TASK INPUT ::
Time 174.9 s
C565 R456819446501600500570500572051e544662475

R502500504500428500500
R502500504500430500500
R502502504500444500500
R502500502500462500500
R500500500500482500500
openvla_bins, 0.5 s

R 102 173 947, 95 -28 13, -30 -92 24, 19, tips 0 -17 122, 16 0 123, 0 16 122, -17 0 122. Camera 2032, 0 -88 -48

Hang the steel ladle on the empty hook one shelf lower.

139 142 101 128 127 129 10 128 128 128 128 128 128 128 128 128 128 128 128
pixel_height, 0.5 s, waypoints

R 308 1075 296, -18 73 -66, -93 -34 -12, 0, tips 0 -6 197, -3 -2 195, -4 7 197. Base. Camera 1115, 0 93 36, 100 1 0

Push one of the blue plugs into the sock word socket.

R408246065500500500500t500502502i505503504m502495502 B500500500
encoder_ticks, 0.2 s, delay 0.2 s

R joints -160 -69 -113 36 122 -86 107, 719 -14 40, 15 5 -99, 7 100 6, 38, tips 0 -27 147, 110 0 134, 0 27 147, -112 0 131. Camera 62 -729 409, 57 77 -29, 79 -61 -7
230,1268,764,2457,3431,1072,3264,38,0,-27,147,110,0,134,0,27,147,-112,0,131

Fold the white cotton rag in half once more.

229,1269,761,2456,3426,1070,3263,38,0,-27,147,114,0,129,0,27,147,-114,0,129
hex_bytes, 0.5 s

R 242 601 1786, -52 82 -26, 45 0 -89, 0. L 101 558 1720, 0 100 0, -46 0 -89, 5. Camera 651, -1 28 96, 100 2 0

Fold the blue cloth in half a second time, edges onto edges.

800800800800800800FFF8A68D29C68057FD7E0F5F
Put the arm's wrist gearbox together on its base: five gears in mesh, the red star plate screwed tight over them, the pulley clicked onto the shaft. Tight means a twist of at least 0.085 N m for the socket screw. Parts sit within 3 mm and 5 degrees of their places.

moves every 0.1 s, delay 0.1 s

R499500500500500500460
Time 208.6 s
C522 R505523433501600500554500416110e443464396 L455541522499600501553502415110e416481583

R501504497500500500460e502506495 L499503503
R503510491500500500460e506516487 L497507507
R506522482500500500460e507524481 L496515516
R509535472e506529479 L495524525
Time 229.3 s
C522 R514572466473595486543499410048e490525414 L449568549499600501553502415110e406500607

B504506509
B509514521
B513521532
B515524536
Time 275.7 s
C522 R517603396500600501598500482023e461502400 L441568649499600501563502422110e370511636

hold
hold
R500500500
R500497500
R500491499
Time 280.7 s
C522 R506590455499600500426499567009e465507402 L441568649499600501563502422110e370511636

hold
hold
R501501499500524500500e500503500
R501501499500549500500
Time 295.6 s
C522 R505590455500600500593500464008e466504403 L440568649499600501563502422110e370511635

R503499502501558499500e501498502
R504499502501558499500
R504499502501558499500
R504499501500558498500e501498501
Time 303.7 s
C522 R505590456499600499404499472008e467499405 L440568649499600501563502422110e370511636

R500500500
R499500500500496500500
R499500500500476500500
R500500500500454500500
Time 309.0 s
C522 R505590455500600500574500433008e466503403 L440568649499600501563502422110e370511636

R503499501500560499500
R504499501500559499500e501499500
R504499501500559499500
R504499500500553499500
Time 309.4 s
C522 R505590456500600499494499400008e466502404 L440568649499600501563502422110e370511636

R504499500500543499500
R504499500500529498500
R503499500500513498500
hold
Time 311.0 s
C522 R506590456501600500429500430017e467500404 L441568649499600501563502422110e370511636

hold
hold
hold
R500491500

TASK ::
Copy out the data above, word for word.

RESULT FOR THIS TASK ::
Time 174.9 s
C565 R456819446501600500570500572051e544662475

R502500504500428500500
R502500504500430500500
R502502504500444500500
R502500502500462500500
R500500500500482500500
openvla_bins, 0.5 s

R 102 173 947, 95 -28 13, -30 -92 24, 19, tips 0 -17 122, 16 0 123, 0 16 122, -17 0 122. Camera 2032, 0 -88 -48

Hang the steel ladle on the empty hook one shelf lower.

139 142 101 128 127 129 10 128 128 128 128 128 128 128 128 128 128 128 128
pixel_height, 0.5 s, waypoints

R 308 1075 296, -18 73 -66, -93 -34 -12, 0, tips 0 -6 197, -3 -2 195, -4 7 197. Base. Camera 1115, 0 93 36, 100 1 0

Push one of the blue plugs into the sock word socket.

R408246065500500500500t500502502i505503504m502495502 B500500500
encoder_ticks, 0.2 s, delay 0.2 s

R joints -160 -69 -113 36 122 -86 107, 719 -14 40, 15 5 -99, 7 100 6, 38, tips 0 -27 147, 110 0 134, 0 27 147, -112 0 131. Camera 62 -729 409, 57 77 -29, 79 -61 -7
230,1268,764,2457,3431,1072,3264,38,0,-27,147,110,0,134,0,27,147,-112,0,131

Fold the white cotton rag in half once more.

229,1269,761,2456,3426,1070,3263,38,0,-27,147,114,0,129,0,27,147,-114,0,129
hex_bytes, 0.5 s

R 242 601 1786, -52 82 -26, 45 0 -89, 0. L 101 558 1720, 0 100 0, -46 0 -89, 5. Camera 651, -1 28 96, 100 2 0

Fold the blue cloth in half a second time, edges onto edges.

800800800800800800FFF8A68D29C68057FD7E0F5F
Put the arm's wrist gearbox together on its base: five gears in mesh, the red star plate screwed tight over them, the pulley clicked onto the shaft. Tight means a twist of at least 0.085 N m for the socket screw. Parts sit within 3 mm and 5 degrees of their places.

moves every 0.1 s, delay 0.1 s

R499500500500500500460
Time 208.6 s
C522 R505523433501600500554500416110e443464396 L455541522499600501553502415110e416481583

R501504497500500500460e502506495 L499503503
R503510491500500500460e506516487 L497507507
R506522482500500500460e507524481 L496515516
R509535472e506529479 L495524525
Time 229.3 s
C522 R514572466473595486543499410048e490525414 L449568549499600501553502415110e406500607

B504506509
B509514521
B513521532
B515524536
Time 275.7 s
C522 R517603396500600501598500482023e461502400 L441568649499600501563502422110e370511636

hold
hold
R500500500
R500497500
R500491499
Time 280.7 s
C522 R506590455499600500426499567009e465507402 L441568649499600501563502422110e370511636

hold
hold
R501501499500524500500e500503500
R501501499500549500500
Time 295.6 s
C522 R505590455500600500593500464008e466504403 L440568649499600501563502422110e370511635

R503499502501558499500e501498502
R504499502501558499500
R504499502501558499500
R504499501500558498500e501498501
Time 303.7 s
C522 R505590456499600499404499472008e467499405 L440568649499600501563502422110e370511636

R500500500
R499500500500496500500
R499500500500476500500
R500500500500454500500
Time 309.0 s
C522 R505590455500600500574500433008e466503403 L440568649499600501563502422110e370511636

R503499501500560499500
R504499501500559499500e501499500
R504499501500559499500
R504499500500553499500
Time 309.4 s
C522 R505590456500600499494499400008e466502404 L440568649499600501563502422110e370511636

R504499500500543499500
R504499500500529498500
R503499500500513498500
hold
Time 311.0 s
C522 R506590456501600500429500430017e467500404 L441568649499600501563502422110e370511636

hold
hold
hold
R500491500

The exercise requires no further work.